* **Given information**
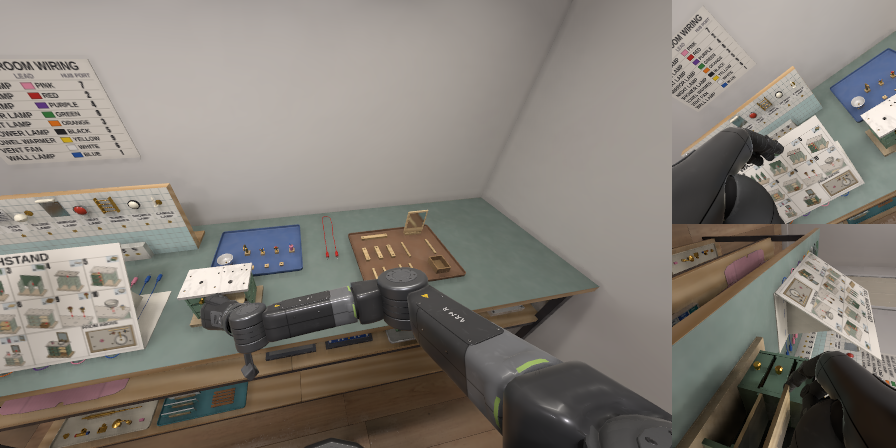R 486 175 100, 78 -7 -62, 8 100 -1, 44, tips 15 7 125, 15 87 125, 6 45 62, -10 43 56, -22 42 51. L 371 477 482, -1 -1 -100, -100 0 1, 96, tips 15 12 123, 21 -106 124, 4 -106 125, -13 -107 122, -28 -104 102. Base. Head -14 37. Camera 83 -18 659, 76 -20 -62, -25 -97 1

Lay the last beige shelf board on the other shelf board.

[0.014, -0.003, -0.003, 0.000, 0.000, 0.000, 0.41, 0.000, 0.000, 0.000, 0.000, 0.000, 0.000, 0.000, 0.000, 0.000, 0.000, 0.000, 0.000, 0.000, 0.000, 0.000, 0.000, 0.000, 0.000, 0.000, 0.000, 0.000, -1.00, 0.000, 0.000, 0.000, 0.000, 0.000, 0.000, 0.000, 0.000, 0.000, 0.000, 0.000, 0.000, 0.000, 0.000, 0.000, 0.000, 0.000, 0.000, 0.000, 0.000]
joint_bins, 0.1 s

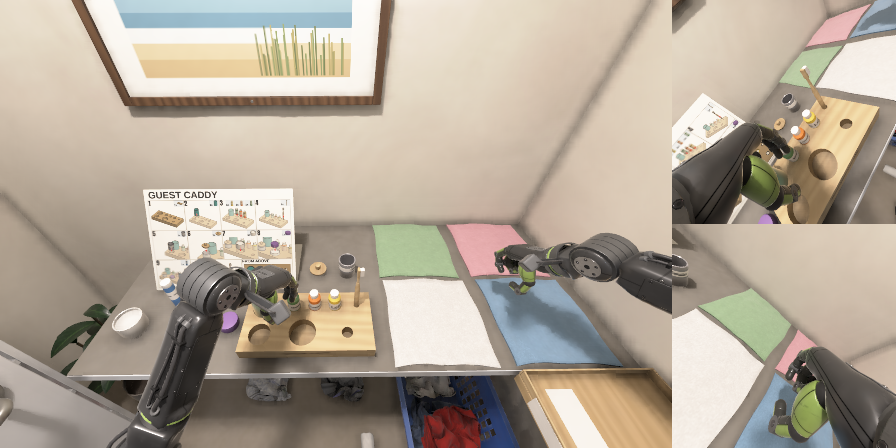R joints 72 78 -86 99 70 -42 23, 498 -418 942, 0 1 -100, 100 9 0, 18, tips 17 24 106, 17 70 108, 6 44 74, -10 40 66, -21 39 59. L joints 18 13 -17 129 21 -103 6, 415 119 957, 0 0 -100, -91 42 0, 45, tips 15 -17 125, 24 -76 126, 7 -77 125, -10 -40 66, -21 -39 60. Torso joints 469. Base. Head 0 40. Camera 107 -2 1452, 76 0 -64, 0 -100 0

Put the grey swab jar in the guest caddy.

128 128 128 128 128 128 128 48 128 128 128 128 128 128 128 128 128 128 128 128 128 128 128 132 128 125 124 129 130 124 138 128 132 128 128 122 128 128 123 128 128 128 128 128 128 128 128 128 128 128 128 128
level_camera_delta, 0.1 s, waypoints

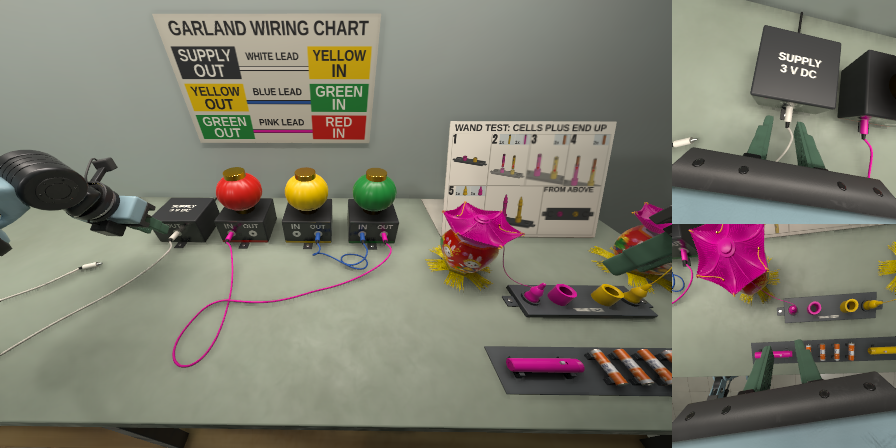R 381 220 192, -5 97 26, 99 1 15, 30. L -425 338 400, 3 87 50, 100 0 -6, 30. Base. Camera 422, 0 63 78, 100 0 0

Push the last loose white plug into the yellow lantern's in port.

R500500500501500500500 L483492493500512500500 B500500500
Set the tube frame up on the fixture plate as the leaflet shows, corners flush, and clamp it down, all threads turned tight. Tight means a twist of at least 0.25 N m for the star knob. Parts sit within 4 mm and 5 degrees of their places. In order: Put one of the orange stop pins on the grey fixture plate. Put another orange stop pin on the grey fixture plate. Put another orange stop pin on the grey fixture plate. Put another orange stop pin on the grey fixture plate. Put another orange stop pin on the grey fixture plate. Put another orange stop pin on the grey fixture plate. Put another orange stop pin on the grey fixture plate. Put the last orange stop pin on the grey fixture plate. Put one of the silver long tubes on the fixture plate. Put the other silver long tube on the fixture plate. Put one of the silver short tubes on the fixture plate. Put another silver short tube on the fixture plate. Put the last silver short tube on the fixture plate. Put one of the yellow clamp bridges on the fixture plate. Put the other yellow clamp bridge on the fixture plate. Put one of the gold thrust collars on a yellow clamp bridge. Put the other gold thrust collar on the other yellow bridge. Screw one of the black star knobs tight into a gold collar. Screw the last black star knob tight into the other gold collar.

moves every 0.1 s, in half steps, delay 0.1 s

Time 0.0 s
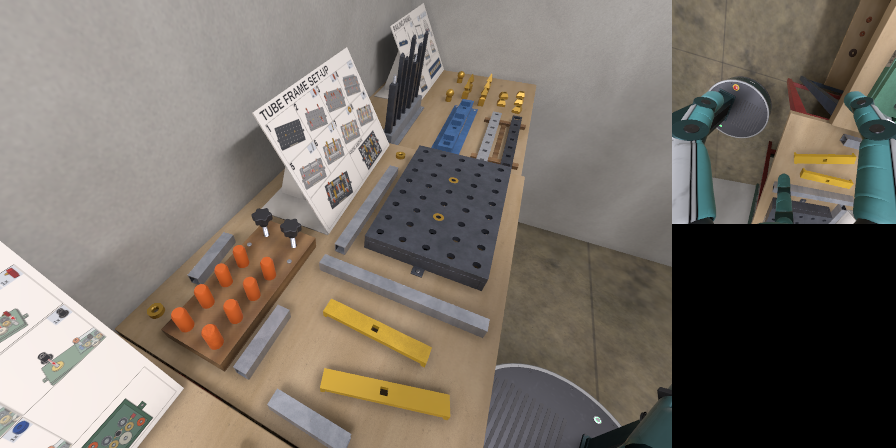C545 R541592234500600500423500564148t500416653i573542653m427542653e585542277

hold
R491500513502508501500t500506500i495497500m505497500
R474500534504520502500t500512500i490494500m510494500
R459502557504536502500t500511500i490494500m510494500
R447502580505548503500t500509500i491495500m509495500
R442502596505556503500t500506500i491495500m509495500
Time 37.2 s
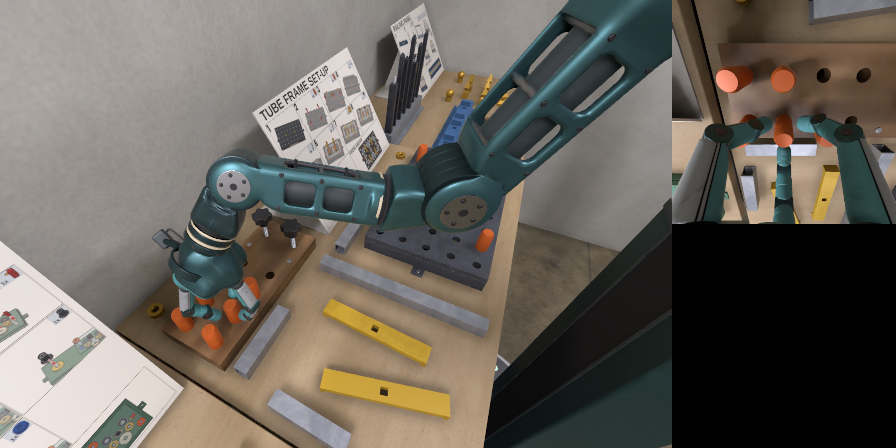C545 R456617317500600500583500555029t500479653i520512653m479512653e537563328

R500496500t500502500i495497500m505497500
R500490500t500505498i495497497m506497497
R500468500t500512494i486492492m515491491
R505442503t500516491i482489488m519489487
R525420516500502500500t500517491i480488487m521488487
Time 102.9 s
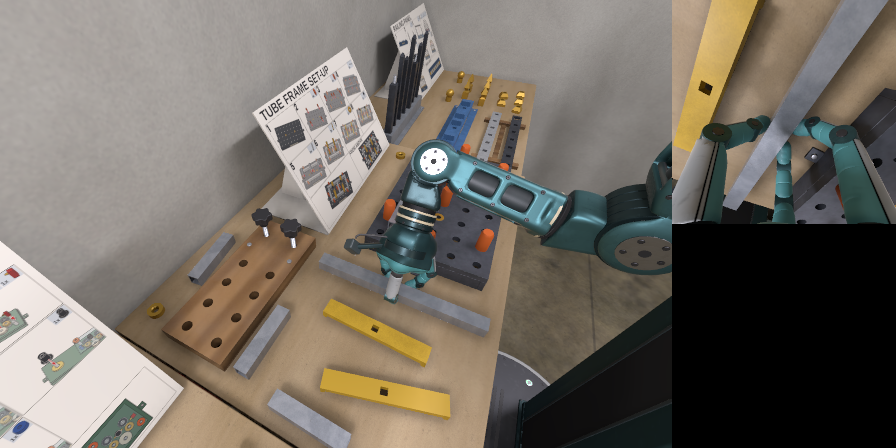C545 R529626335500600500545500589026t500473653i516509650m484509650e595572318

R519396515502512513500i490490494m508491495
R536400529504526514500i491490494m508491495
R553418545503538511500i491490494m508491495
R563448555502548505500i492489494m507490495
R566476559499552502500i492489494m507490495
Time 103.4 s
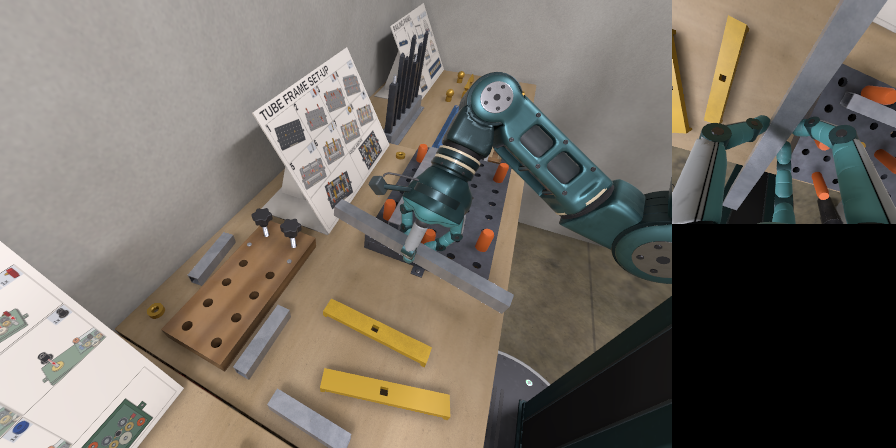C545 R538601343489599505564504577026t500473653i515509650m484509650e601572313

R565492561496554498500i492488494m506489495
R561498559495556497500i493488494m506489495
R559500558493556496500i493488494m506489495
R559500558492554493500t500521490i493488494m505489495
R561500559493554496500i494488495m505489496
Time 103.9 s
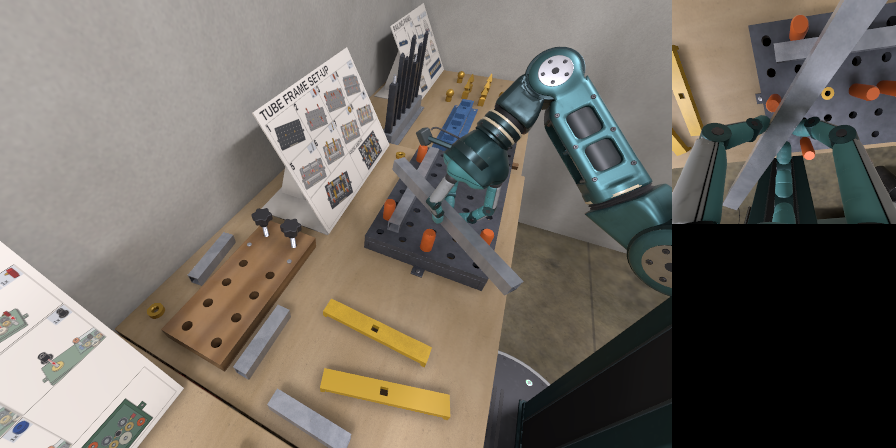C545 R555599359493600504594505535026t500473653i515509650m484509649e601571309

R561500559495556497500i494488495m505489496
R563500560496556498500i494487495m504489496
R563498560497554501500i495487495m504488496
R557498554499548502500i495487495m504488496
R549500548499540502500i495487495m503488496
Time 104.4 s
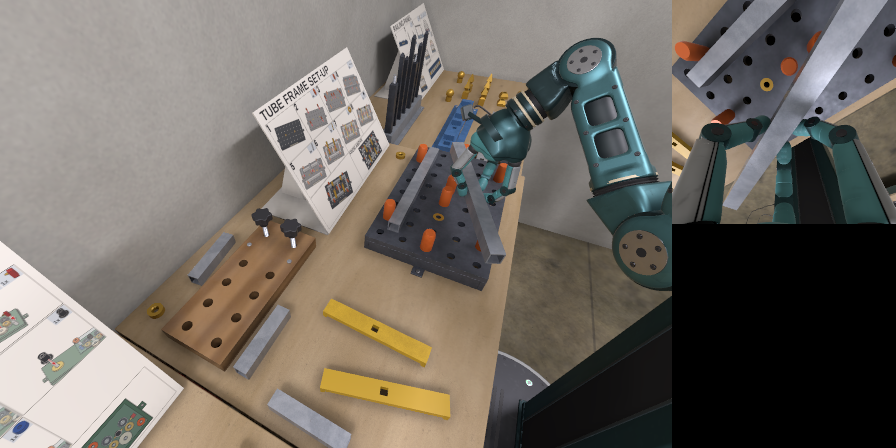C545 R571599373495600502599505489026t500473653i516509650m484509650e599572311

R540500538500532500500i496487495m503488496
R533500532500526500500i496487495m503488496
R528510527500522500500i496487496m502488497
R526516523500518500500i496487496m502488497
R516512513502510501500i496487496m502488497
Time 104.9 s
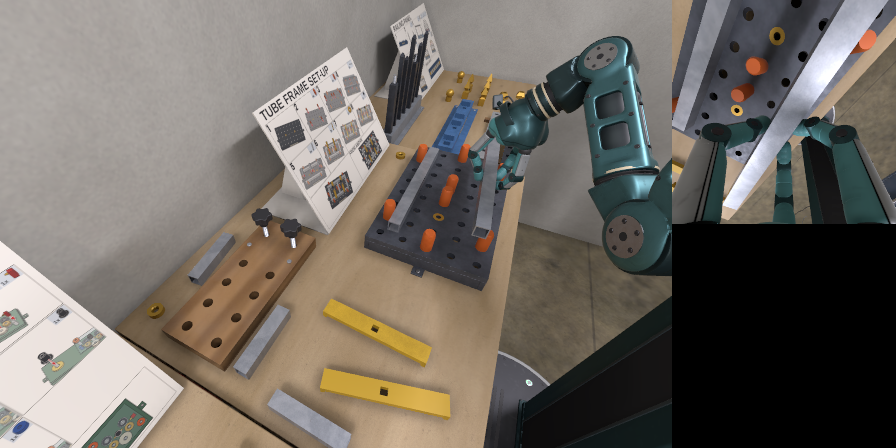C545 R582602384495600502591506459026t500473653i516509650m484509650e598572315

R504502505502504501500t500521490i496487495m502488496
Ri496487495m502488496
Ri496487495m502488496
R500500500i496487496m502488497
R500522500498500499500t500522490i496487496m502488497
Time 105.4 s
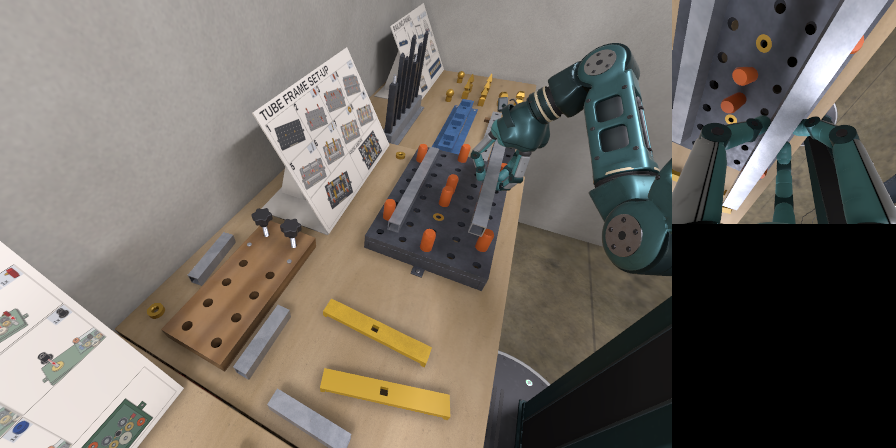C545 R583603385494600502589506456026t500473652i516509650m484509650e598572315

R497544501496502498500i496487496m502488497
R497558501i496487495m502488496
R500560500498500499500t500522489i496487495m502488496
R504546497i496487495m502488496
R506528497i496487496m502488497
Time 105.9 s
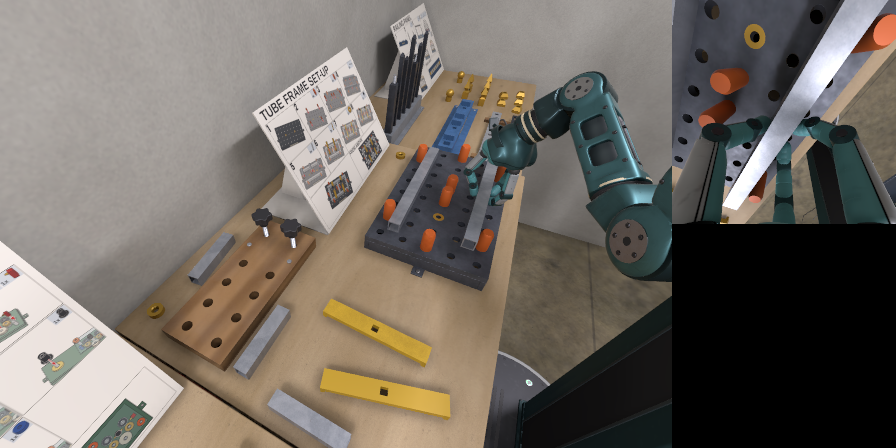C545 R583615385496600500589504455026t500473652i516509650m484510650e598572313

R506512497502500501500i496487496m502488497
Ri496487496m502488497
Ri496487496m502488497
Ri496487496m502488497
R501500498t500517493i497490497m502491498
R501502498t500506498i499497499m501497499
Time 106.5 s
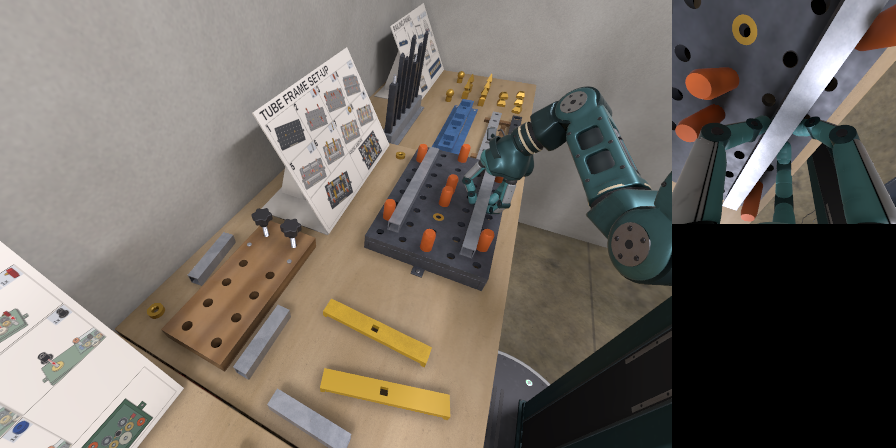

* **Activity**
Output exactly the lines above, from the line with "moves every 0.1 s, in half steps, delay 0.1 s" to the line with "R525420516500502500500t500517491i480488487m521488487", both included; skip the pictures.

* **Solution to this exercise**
moves every 0.1 s, in half steps, delay 0.1 s

Time 0.0 s
C545 R541592234500600500423500564148t500416653i573542653m427542653e585542277

hold
R491500513502508501500t500506500i495497500m505497500
R474500534504520502500t500512500i490494500m510494500
R459502557504536502500t500511500i490494500m510494500
R447502580505548503500t500509500i491495500m509495500
R442502596505556503500t500506500i491495500m509495500
Time 37.2 s
C545 R456617317500600500583500555029t500479653i520512653m479512653e537563328

R500496500t500502500i495497500m505497500
R500490500t500505498i495497497m506497497
R500468500t500512494i486492492m515491491
R505442503t500516491i482489488m519489487
R525420516500502500500t500517491i480488487m521488487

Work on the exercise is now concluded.